Dog Bite Prevention Training Helps Meter Readers

Annual number of dog bites significantly reduced after company begins dog bite prevention training.

Posted: April 21, 2007, 5 a.m. EST

Commonwealth Edison Co. meter readers in the Chicago area have seen a 90 percent decrease in the number of dog bites as a result of improved safety policies and the type of training meter readers received from experts in dog bite prevention.

ComEd says the number of dog bites its meter readers have received has steadily dropped since 1998, when 125 incidents occurred. In 2006, the number was just 12.

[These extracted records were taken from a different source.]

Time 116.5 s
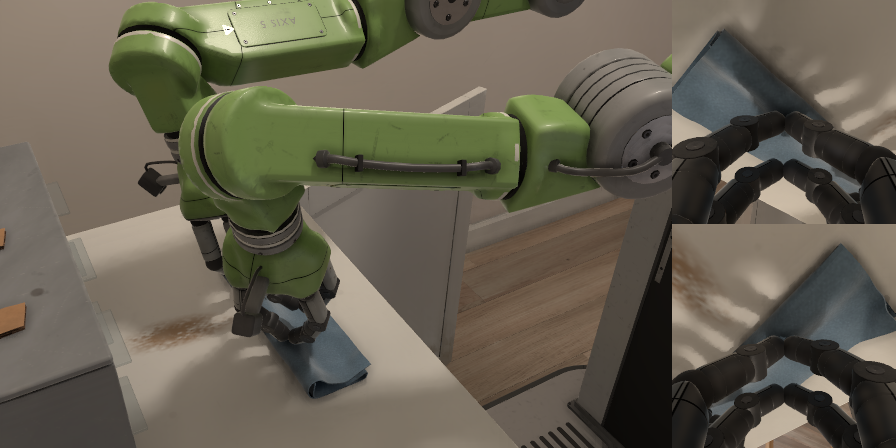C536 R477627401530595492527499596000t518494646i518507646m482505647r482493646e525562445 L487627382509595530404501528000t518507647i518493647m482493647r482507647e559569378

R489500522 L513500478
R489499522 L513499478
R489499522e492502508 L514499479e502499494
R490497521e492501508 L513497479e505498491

Meter readers throughout ComEd’s service territory receive annual dog bite prevention training from experts in the field. Training sessions were held last week in Chicago, Joliet, Oak Brook and Rockford.

Training included live dog attack demonstrations to show meter readers what to do when a dog attacks. Meter readers were also taught how to avoid attacks, what makes dogs aggressive and how to use protective devices like dog spray and an umbrella.

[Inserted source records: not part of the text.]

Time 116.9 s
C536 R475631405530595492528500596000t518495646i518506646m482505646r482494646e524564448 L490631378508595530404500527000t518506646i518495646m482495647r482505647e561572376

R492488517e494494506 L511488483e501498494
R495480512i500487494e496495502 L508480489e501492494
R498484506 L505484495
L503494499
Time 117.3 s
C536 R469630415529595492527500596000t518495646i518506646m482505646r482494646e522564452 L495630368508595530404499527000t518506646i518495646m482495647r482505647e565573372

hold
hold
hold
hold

When an umbrella is opened, it causes most dogs to pause, and it provides a safe zone between the dog and the meter reader.

New safety policies that ComEd has instituted since 1998 include making an umbrella required meter reading equipment and asking meter readers not to enter a property where a dog is outside, either leashed or unleashed. If meter readers see a dog outside while trying to read a meter, an attempt should be made to get the owner to bring the dog inside.

“Customers will provide a benefit to themselves and our meter readers if they have their dogs inside when we attempt to read the meters. We won’t read the meter if the dog is outside,” ComEd meter reading manager Bill Neutz said.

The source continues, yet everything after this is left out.